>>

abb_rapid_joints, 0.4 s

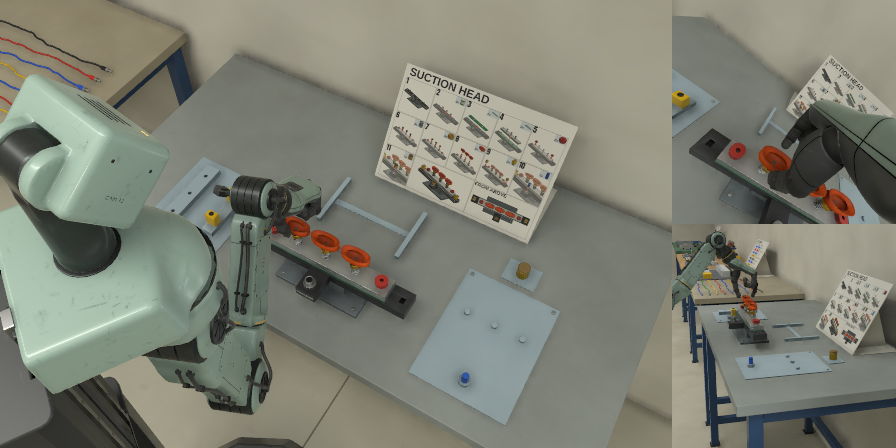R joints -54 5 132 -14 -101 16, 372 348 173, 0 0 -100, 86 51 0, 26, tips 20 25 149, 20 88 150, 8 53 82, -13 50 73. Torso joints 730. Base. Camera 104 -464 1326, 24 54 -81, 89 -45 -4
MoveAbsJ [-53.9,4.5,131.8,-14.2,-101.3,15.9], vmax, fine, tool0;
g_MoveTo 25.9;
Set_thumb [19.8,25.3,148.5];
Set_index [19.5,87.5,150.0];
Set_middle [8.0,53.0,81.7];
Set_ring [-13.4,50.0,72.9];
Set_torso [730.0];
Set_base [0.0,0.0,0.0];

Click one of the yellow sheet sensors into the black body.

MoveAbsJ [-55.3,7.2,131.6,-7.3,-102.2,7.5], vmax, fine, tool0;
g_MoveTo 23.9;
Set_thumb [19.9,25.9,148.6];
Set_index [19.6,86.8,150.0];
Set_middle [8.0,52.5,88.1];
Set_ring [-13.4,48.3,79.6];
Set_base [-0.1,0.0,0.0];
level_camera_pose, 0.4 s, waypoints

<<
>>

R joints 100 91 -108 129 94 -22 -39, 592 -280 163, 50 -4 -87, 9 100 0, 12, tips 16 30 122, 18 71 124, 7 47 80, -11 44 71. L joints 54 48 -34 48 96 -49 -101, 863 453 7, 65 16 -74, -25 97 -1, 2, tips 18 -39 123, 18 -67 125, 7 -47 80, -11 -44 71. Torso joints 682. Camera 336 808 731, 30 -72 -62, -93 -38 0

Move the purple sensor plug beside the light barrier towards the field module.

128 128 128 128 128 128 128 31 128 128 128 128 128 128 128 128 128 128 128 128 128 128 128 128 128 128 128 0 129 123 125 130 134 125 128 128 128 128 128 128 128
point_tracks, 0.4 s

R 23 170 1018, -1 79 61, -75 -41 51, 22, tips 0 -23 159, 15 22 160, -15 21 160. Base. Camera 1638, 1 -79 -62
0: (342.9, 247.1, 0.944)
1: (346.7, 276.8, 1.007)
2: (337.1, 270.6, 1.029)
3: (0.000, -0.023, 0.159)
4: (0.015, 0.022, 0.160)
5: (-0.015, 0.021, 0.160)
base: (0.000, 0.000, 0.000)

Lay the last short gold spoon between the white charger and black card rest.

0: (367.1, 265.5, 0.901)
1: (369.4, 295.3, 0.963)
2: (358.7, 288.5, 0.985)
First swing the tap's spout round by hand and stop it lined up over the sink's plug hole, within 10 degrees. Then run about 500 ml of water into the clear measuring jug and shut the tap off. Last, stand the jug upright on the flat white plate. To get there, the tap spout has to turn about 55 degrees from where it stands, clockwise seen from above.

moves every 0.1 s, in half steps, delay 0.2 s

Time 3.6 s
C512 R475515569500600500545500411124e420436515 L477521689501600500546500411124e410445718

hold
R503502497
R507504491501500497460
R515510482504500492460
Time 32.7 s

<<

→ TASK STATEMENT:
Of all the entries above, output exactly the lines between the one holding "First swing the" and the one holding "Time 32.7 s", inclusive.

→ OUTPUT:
First swing the tap's spout round by hand and stop it lined up over the sink's plug hole, within 10 degrees. Then run about 500 ml of water into the clear measuring jug and shut the tap off. Last, stand the jug upright on the flat white plate. To get there, the tap spout has to turn about 55 degrees from where it stands, clockwise seen from above.

moves every 0.1 s, in half steps, delay 0.2 s

Time 3.6 s
C512 R475515569500600500545500411124e420436515 L477521689501600500546500411124e410445718

hold
R503502497
R507504491501500497460
R515510482504500492460
Time 32.7 s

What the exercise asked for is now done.